2.3.2. Barrière hémato-thymique

Les thymocytes en voie de différenciation sont protégés de tout contact avec une substance étrangère par la barrière hémato­thymique. Celle­ci est purement corticale. Elle est composée d'une double paroi. La paroi interne est l'endothélium des capillaires et des veinules post­capillaires imperméable à tout traceur. Les cellules endothéliales sont unies les unes aux autres par des desmosomes et des jonctions serrées qui assurent une imperméabilité presque totale, sauf dans la région sous­capsulaire où les capillaires sont fenestrés. La paroi externe est une couche continue de cellules épithéliales. Au niveau des capillaires, les membranes basales des deux couches sont soudées; au niveau des veinules post­capillaires, elles sont séparées par des fibres conjonctives et des péricytes. Les macrophages amassés autour des vaisseaux renforcent le contrôle exercé par la barrière hémato­thymique.

2.4. Evolution du thymus

Dans l'espèce humaine, le poids relatif du thymus est maximal à la naissance puis diminue constamment. Son poids absolu, au contraire, augmente au cours de l'enfance et est maximal entre la onzième et la quinzième année. Il décroît ensuite rapidement au cours de l'adolescence puis lentement au cours de la vie adulte.

Lors de l'involution, le parenchyme diminue mais le collagène et le tissu adipeux interlobulaire augmentent.
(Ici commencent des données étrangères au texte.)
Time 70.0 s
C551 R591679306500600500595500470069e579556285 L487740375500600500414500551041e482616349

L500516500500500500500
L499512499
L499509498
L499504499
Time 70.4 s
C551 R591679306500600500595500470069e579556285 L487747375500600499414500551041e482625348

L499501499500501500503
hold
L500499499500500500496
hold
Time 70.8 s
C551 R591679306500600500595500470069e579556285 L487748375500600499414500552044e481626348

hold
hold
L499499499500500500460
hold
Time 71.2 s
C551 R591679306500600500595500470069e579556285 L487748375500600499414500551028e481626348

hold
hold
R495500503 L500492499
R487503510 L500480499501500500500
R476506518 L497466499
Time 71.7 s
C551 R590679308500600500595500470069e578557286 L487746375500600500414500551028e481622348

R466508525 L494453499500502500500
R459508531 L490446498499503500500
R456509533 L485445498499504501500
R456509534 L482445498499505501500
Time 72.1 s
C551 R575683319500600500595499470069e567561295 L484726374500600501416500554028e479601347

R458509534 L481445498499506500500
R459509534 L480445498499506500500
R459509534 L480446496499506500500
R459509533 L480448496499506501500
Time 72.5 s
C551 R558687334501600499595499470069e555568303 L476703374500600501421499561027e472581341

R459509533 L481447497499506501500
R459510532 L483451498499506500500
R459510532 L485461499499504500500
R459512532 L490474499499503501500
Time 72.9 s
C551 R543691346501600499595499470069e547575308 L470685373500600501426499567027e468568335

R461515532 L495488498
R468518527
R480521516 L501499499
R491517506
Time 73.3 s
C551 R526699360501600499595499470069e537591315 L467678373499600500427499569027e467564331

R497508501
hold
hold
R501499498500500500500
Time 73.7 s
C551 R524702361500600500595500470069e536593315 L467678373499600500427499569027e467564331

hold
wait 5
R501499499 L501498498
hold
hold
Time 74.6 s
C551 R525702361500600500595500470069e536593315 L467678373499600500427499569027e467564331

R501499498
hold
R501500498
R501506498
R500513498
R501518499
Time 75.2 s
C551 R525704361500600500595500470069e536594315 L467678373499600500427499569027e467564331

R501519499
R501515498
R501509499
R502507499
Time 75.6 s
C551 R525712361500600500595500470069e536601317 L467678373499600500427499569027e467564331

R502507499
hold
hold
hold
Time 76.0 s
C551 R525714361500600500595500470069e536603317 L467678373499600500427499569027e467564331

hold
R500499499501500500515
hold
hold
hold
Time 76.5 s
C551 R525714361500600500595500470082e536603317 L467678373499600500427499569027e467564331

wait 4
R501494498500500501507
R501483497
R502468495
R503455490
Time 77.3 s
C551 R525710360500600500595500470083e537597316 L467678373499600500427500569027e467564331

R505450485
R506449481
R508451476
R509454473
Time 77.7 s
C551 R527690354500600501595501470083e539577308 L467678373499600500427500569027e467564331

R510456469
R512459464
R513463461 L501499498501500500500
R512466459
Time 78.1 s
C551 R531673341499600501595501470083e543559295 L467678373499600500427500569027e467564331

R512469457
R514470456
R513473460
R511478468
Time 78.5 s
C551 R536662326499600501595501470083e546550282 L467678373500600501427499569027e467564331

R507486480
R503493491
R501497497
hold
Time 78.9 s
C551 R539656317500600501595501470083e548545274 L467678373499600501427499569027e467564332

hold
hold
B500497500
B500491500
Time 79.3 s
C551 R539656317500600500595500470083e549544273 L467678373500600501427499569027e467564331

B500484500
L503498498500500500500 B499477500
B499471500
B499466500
L'involution modifie les proportions des différents constituants car elle atteint préférentiellement le cortex.

Elle semble due avant tout à une diminution progressive de la production des thymocytes. La trame épithéliale est d'abord contractée par le départ des thymocytes puis involue à son tour. Chez le vieillard, il ne reste que des vestiges thymiques, surtout médullaires, inclus dans un tissu graisseux. Dans cette image, on peut comparer l'aspect du thymus involué à droite à celui du thymus d'un enfant de deux ans.

De nombreux agents tels que la dénutrition, les infections, l'irradiation induisent une involution aiguë mais réversible du thymus. Elle est due à la disparition des lymphocytes corticaux qui deviennent pycnotiques et sont phagocytés par des macrophages. Dès que cesse la cause de cette involution accidentelle, le thymus régénère en quelques jours grâce aux lymphoblastes qui pénètrent dans le cortex. L'involution accidentelle implique l'intervention des hormones cortico­surrénaliennes. Ici, elle est expérimentale et provoquée par l'injection d'hydrocortisone. Les lymphocytes médullaires persistent parce qu'ils sont résistants à cette hormone. Ceci explique l'image inversée : la médullaire est plus sombre que la corticale parce que plus riche en lymphocytes.

La prochaine leçon sera consacrée au ganglion lymphatique.